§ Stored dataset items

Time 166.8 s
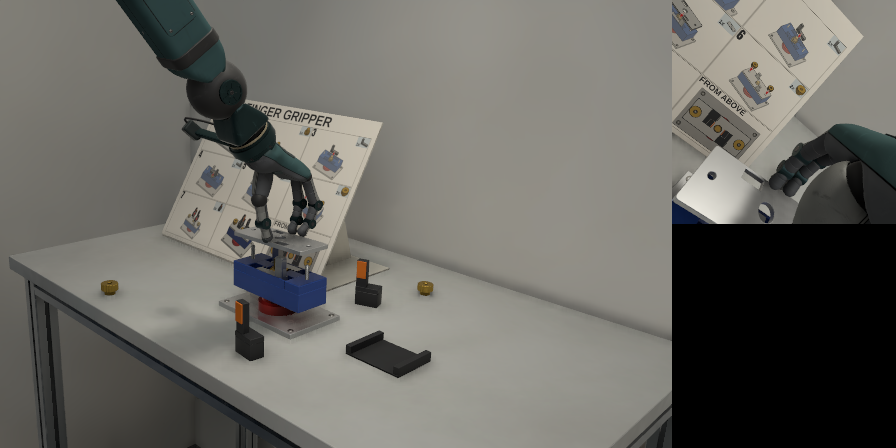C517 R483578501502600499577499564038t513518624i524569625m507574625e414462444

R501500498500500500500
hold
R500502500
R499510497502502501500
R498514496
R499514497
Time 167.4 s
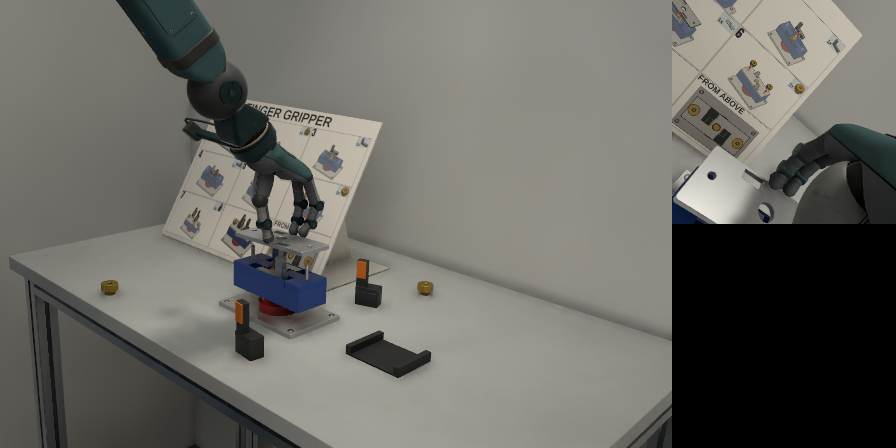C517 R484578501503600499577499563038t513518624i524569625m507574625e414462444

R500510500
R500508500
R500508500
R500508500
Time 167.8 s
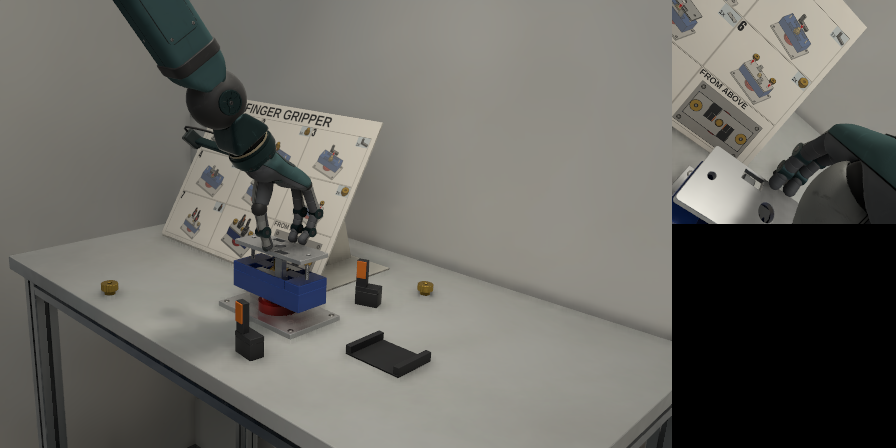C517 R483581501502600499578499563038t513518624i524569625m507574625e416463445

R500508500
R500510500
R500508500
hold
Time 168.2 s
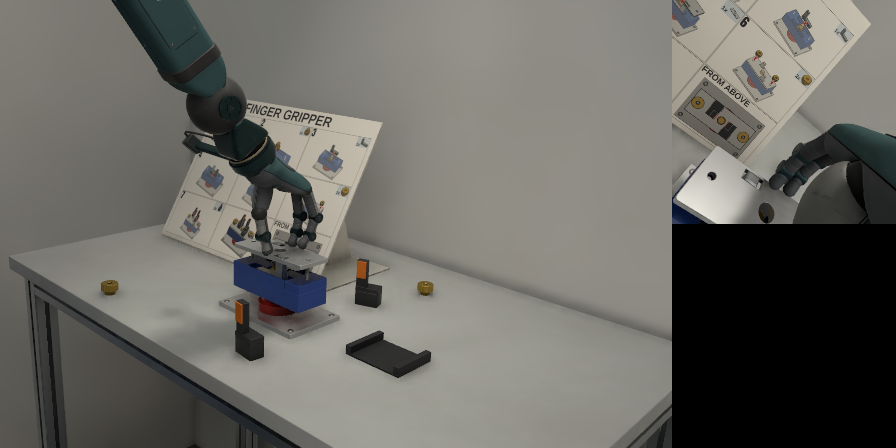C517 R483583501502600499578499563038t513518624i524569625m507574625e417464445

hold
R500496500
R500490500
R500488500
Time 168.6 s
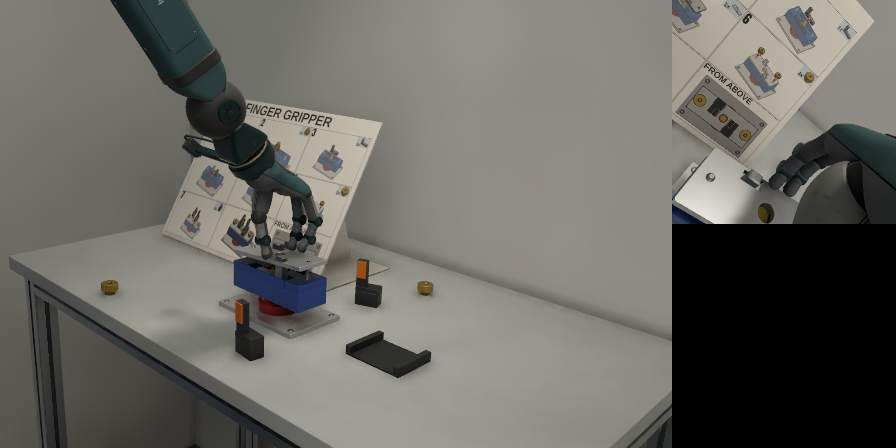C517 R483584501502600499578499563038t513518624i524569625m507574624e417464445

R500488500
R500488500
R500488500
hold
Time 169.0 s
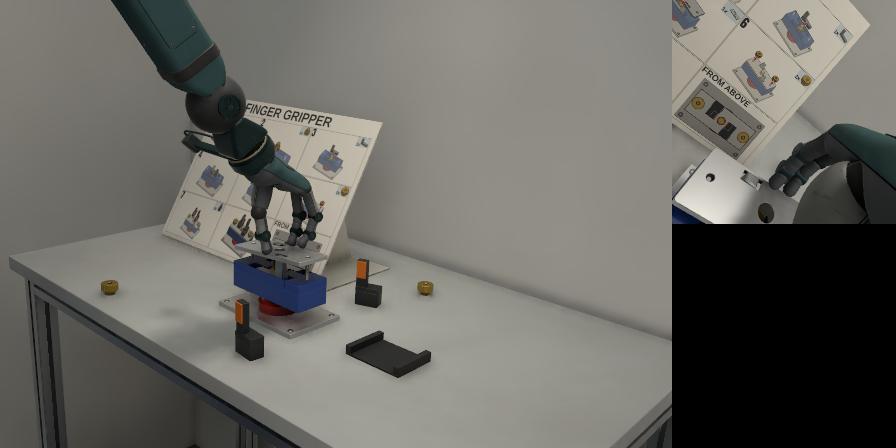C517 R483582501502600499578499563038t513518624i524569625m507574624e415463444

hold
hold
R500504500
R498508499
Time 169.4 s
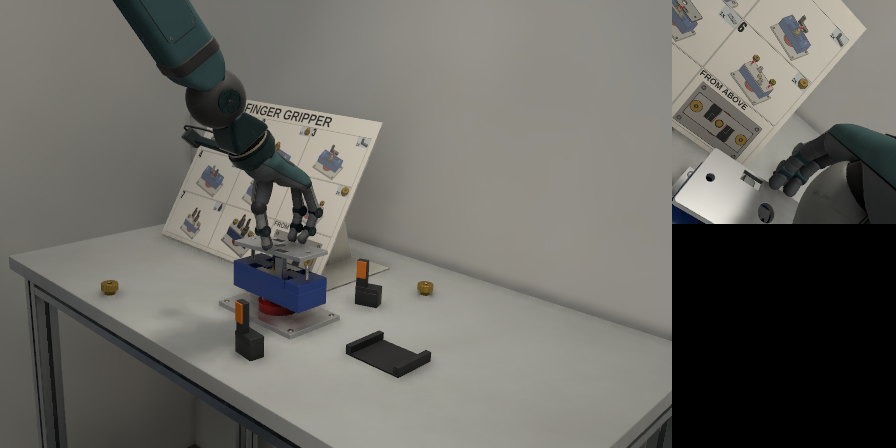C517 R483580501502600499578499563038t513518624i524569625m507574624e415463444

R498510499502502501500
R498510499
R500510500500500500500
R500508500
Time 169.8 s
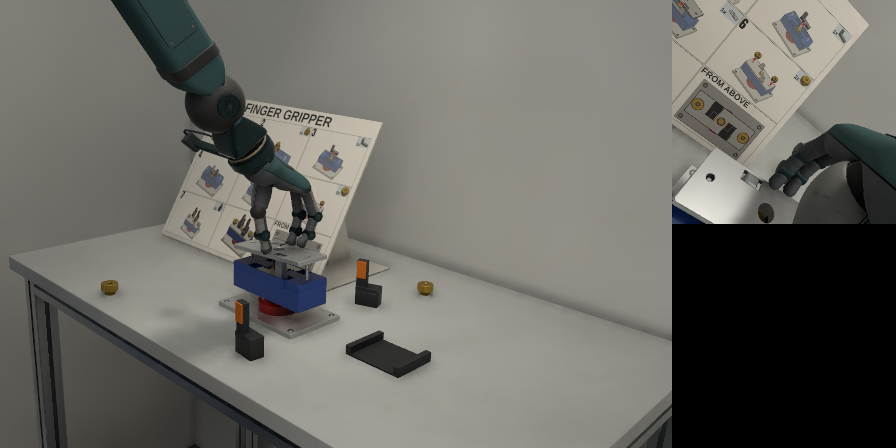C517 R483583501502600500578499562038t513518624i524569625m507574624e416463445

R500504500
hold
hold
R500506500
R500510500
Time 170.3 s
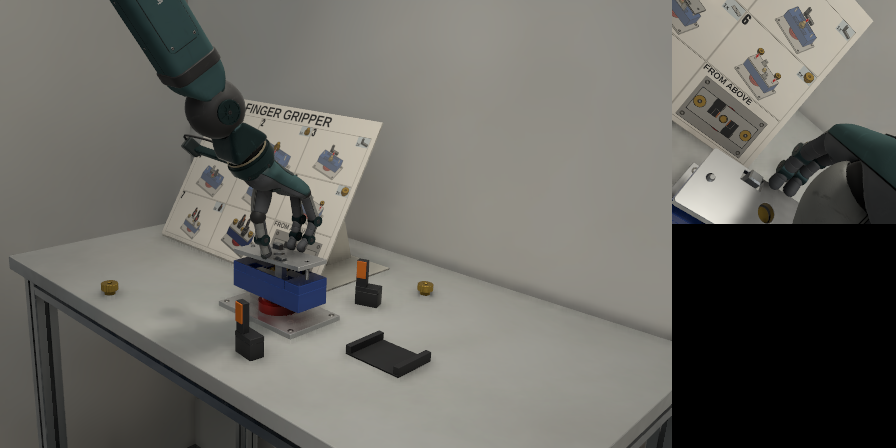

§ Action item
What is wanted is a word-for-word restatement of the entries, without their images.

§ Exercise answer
Time 166.8 s
C517 R483578501502600499577499564038t513518624i524569625m507574625e414462444

R501500498500500500500
hold
R500502500
R499510497502502501500
R498514496
R499514497
Time 167.4 s
C517 R484578501503600499577499563038t513518624i524569625m507574625e414462444

R500510500
R500508500
R500508500
R500508500
Time 167.8 s
C517 R483581501502600499578499563038t513518624i524569625m507574625e416463445

R500508500
R500510500
R500508500
hold
Time 168.2 s
C517 R483583501502600499578499563038t513518624i524569625m507574625e417464445

hold
R500496500
R500490500
R500488500
Time 168.6 s
C517 R483584501502600499578499563038t513518624i524569625m507574624e417464445

R500488500
R500488500
R500488500
hold
Time 169.0 s
C517 R483582501502600499578499563038t513518624i524569625m507574624e415463444

hold
hold
R500504500
R498508499
Time 169.4 s
C517 R483580501502600499578499563038t513518624i524569625m507574624e415463444

R498510499502502501500
R498510499
R500510500500500500500
R500508500
Time 169.8 s
C517 R483583501502600500578499562038t513518624i524569625m507574624e416463445

R500504500
hold
hold
R500506500
R500510500
Time 170.3 s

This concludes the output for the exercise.